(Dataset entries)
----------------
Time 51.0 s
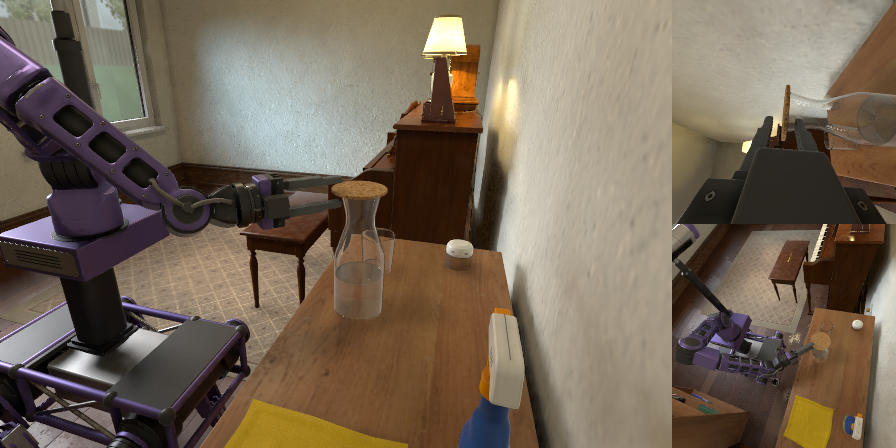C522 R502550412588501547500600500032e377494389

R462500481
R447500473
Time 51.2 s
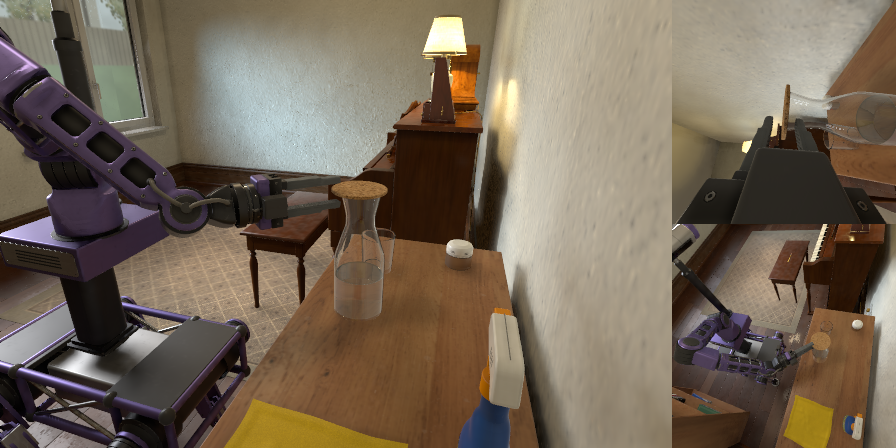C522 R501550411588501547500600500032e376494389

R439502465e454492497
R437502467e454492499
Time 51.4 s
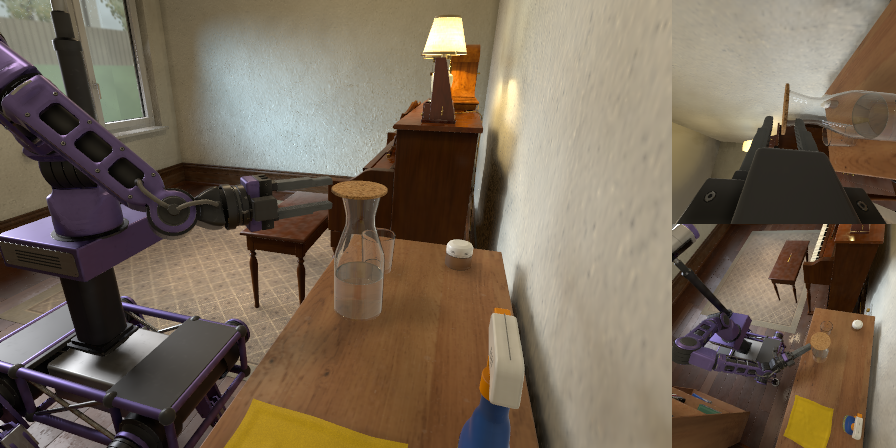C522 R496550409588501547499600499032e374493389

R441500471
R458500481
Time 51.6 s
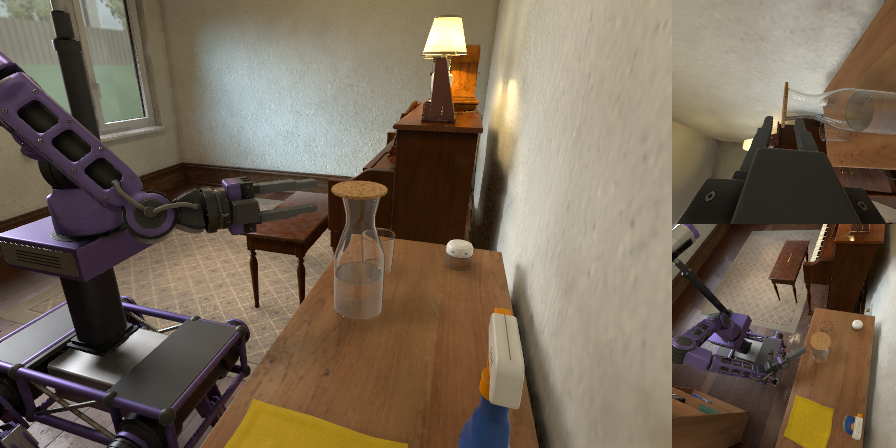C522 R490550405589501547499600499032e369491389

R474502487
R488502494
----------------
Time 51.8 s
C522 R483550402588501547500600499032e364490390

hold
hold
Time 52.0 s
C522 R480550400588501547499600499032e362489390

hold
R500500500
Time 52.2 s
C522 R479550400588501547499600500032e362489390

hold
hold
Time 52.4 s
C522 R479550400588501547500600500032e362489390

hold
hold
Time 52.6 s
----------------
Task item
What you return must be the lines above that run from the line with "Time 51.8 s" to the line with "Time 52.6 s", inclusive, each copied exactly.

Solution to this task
Time 51.8 s
C522 R483550402588501547500600499032e364490390

hold
hold
Time 52.0 s
C522 R480550400588501547499600499032e362489390

hold
R500500500
Time 52.2 s
C522 R479550400588501547499600500032e362489390

hold
hold
Time 52.4 s
C522 R479550400588501547500600500032e362489390

hold
hold
Time 52.6 s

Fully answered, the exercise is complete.